Personal information
- Full name: Tony Pala Ura
- Born: 15 October 1989 (age 36) Papua New Guinea
- Batting: Right-handed
- Role: Opening batsman, wicketkeeper

International information
- National side: Papua New Guinea (2014-present);
- ODI debut (cap 9): 8 November 2014 v Hong Kong
- Last ODI: 5 March 2023 v United Arab Emirates
- T20I debut (cap 8): 15 July 2015 v Ireland
- Last T20I: 23 July 2023 v Philippines

Career statistics
| Competition | ODI | T20I | FC | LA |
| Matches | 30 | 23 | 6 | 52 |
| Runs scored | 753 | 671 | 303 | 1,102 |
| Batting average | 25.10 | 37.27 | 25.25 | 21.19 |
| 100s/50s | 1/2 | 1/4 | 0/2 | 1/4 |
| Top score | 151 | 107* | 75 | 151 |
| Catches/stumpings | 13/– | 7/– | 6/– | 17/– |

Medal record
Representing Papua New Guinea
Men's Cricket
Pacific Games
| Gold medal – first place | 2019 Apia | Twenty20 International |
- Source: Cricinfo, 23 July 2023

= Tony Ura =

Papua New Guinean cricketer

Tony Ura (born 15 October 1989) is a Papua New Guinean cricketer. Ura is a right-handed opening batsman.

==International career==
Having played age-group cricket for Papua New Guinea Under-19s in the 2008 Under-19 World Cup and 2010 Under-19 World Cup, he was selected in the Papua New Guinea squad for the 2011 World Cricket League Division Three, where he played 6 matches, helping them earn promotion to 2011 World Cricket League Division Two. It was in this competition that he made his List A debut against Bermuda. He played a further 5 List A matches in the competition, the last coming against Hong Kong. In his 6 matches in the competition, he scored 92 runs at a batting average of 15.33, with a high score of 52. HIs half century came against Bermuda.

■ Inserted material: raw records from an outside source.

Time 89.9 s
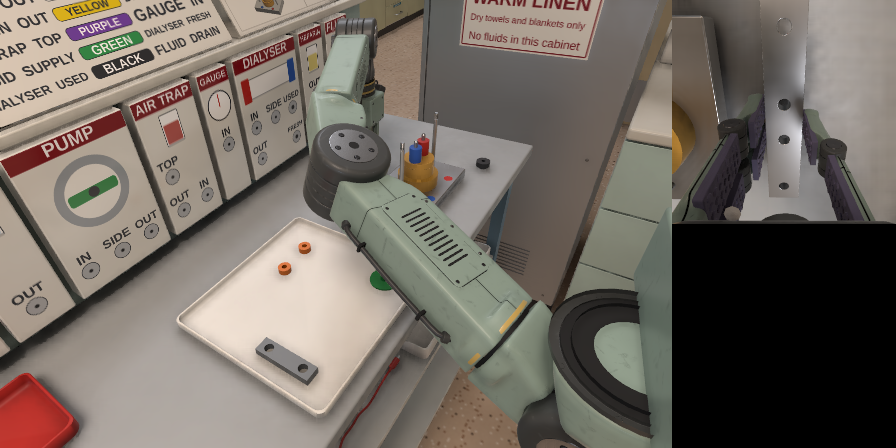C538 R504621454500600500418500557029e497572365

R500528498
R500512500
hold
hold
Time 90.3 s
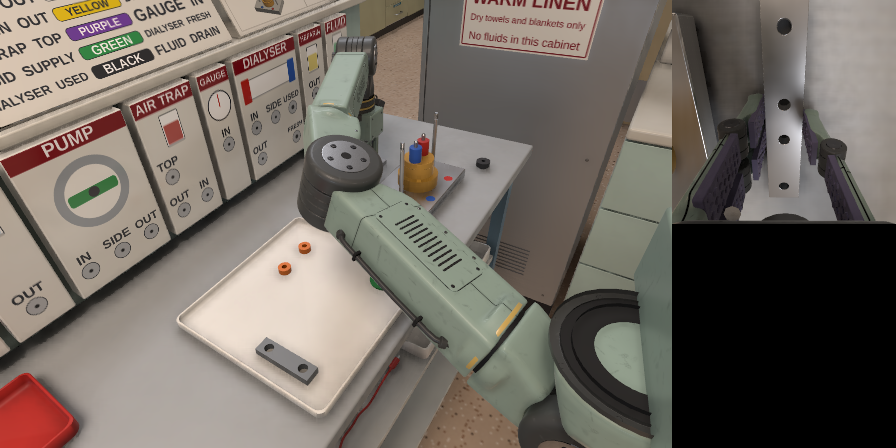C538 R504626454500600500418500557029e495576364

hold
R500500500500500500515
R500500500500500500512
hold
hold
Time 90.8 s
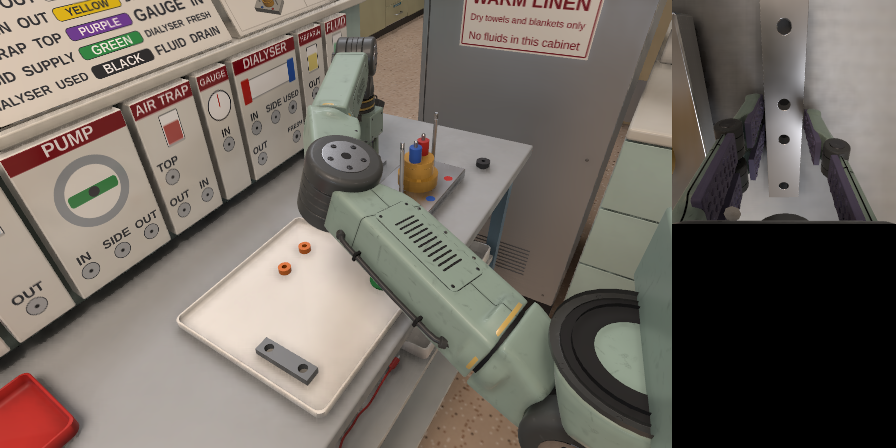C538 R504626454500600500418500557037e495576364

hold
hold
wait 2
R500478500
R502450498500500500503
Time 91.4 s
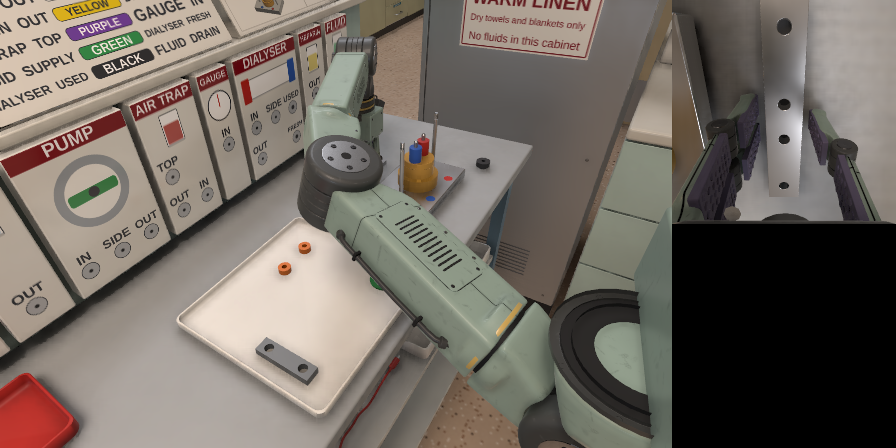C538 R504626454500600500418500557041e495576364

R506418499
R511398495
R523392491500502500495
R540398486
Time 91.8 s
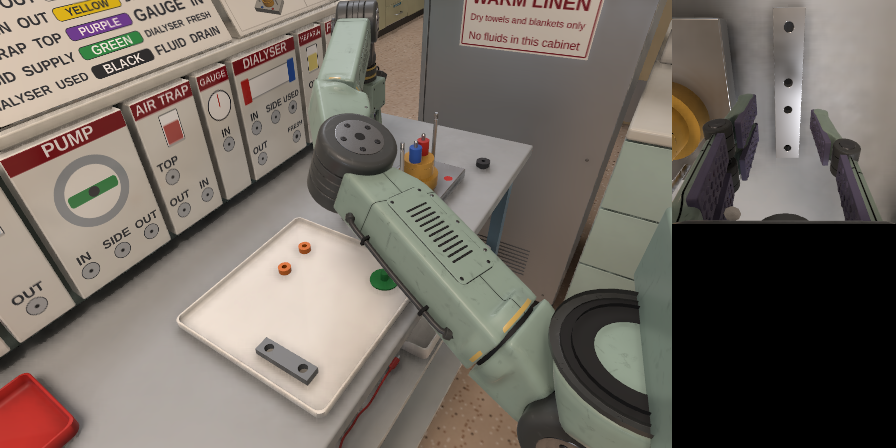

Ura made his One Day International debut on 8 November 2014 against Hong Kong in Australia. He made his Twenty20 International debut against Ireland in the 2015 ICC World Twenty20 Qualifier tournament on 15 July 2015.

In the 2018 Cricket World Cup Qualifier, Ura scored a national record 151 runs from 142 balls against Ireland. He was named player of the match despite his team losing. In the next match against West Indies, the inaugural ODI between the two teams, he scored 37 runs from 45 balls, hitting two sixes off the bowling of Ashley Nurse. Following the conclusion of the Cricket World Cup Qualifier tournament, the International Cricket Council (ICC) named Ura as the rising star of Papua New Guinea's squad.

In August 2018, he was named in Papua New Guinea's squad for Group A of the 2018–19 ICC T20 World Cup East Asia-Pacific Qualifier tournament. In Papua New Guinea's opening match of the qualifier, against Samoa, Ura scored 120 runs from 55 balls. In March 2019, he was named in Papua New Guinea's squad for the Regional Finals of the 2018–19 ICC T20 World Cup East Asia-Pacific Qualifier tournament. On 23 March 2019, during Papua New Guinea's match against the Philippines, Ura became the first batsman for Papua New Guinea to score a century in a T20I match, scoring 107 not out. He was the leading run-scorer in the tournament, with 243 runs in four matches. The following month, he was named in Papua New Guinea's squad for the 2019 ICC World Cricket League Division Two tournament in Namibia.

In June 2019, he was selected to represent the Papua New Guinea cricket team in the men's tournament at the 2019 Pacific Games. In September 2019, he was named in Papua New Guinea's squad for the 2019 ICC T20 World Cup Qualifier tournament in the United Arab Emirates. In August 2021, Ura was named in Papua New Guinea's squad for the 2021 ICC Men's T20 World Cup.

In May 2024, he was named in Papua New Guinea's squad for the 2024 ICC Men's T20 World Cup tournament.